During the debate on Bill C-42, many things were said about impartiality, about the appointment of judges and about the whole legal system within which this legislation must be viewed. I will not repeat them.
However, if the government is using the Senate to amend a piece of legislation, to bring amendments to a bill or to parts of a bill because of things it had not noticed, it is cause for concern. I do not think this is the case. I know the Minister of Justice. We can agree or disagree with his position in certain matters, including his decision to refer to the Supreme Court a matter of a very political nature affecting Quebec, we can disagree with some of his decisions, but I think the justice minister is a man who knows his bills inside out.
He is a man who, before making a decision, has the bill analyzed by his advisers, by his team of researchers, by experienced lawyers. And only then does he decide to table a bill.
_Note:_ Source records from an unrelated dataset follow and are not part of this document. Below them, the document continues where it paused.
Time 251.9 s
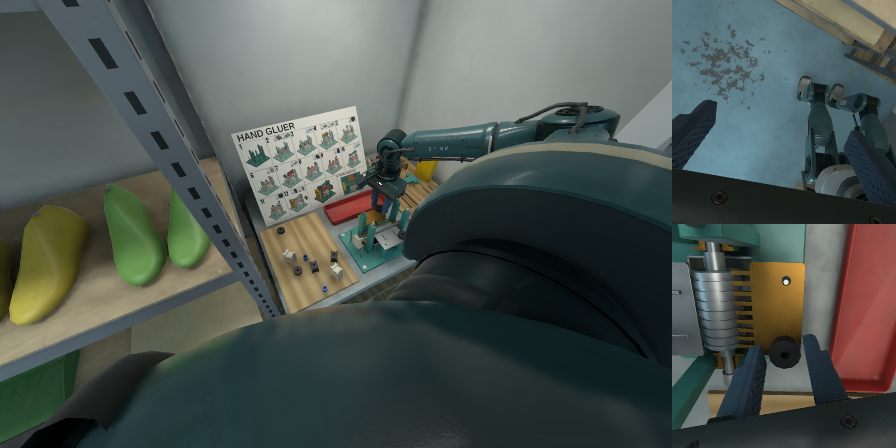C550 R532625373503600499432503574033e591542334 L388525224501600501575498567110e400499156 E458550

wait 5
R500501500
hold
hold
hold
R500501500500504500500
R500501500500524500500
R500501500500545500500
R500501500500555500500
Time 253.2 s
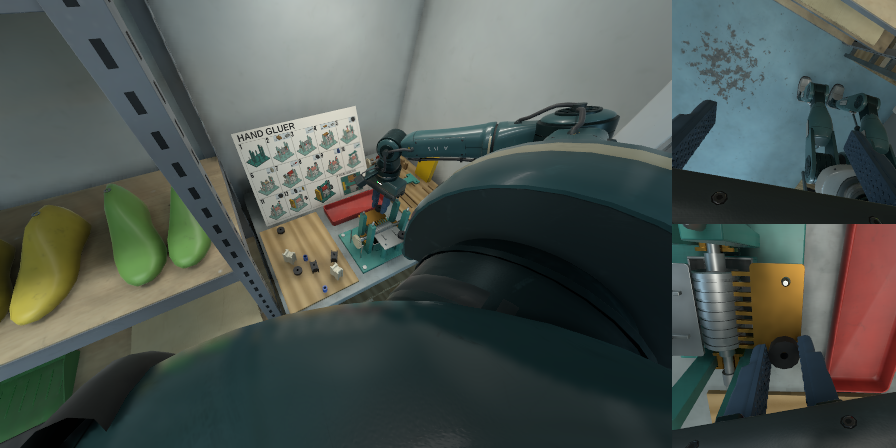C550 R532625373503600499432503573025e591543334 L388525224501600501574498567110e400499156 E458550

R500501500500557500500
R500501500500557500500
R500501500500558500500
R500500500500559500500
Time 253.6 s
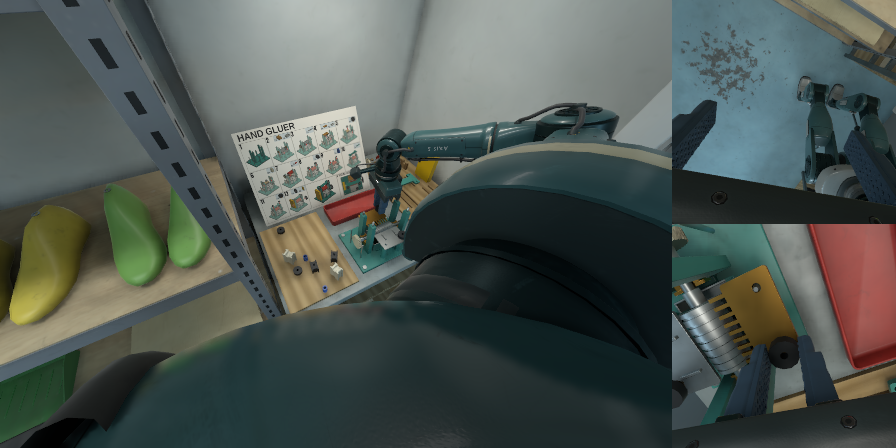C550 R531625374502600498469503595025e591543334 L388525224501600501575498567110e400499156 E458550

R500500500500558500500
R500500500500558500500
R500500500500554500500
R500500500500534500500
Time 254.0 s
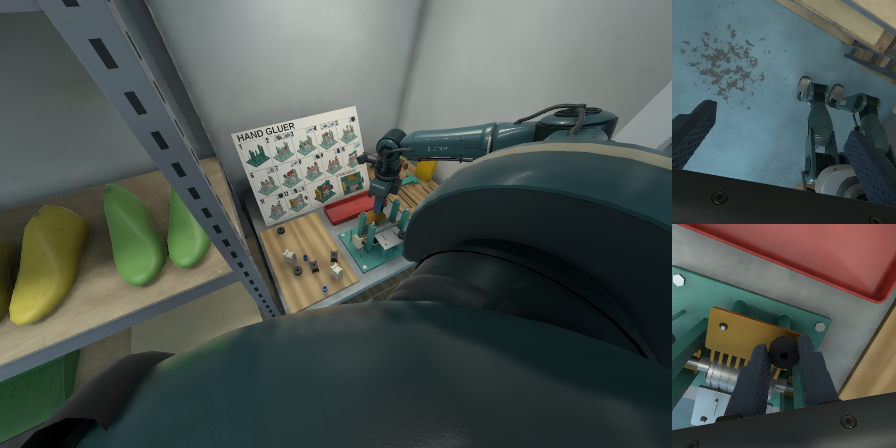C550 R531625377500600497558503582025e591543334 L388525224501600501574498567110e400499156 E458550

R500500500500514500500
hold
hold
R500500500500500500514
It has been discussed, he changed his position. The bill was passed after it is discussed, after the government and the opposition parties debated it.
I think that it is unthinkable that, in 1996, the Senate can force the government to backtrack on an issue as important as that of the independence of the courts.
I say to the government and its representatives that they are on the wrong track, they should not do this. Instead, they should make the Senate toe the line on this sort of issue. In this case, we are not in agreement with the Liberal government, the Canadian government, on this amendment. In fact, if I had not afraid that it would be interpreted as opposition to Bill C-42, I would have asked the House not to approve the bill at second and third reading. But as for the substance, as I said earlier, we are in agreement with Bill C-42.
As the opposition party, we are against the amendment made by the Senate through the government. We will therefore be voting against this amendment.
I urge the government to do its homework over again. I urge the government to consult its lawyers, researchers and special advisers a second time. I urge the government to do its homework over again, to take another look at the bill, so that it knows exactly what the situation is on this extremely important issue, so that we have legislation that is clear and that does not encourage judges to leave Canada. That is not what the Bloc Quebecois wants. We want
legislation that is clear. We want judges to know the rules ahead of time, and if a judge has expertise in a certain field and would like to be useful at the international level by being seconded to a court outside his jurisdiction, I think we should encourage that with legislation that is clear.
There should be a fair and equitable process for all individuals who would like to take advantage of this international experience. The amendment proposed by the Senate would make this impossible. How each case is evaluated would depend on the amount of pressure on the government opposite. I think this is disastrous in a society that calls itself democratic and emphasizes the independence of the executive and the judiciary.
In concluding, I would urge the Minister of Justice to review his calculations, if he has done any, to review everything with his legal advisers to make the necessary adjustments and in the end decide that the amendment proposed by the Senate is bad for the Canadian judiciary system and therefore for the Quebec judiciary system.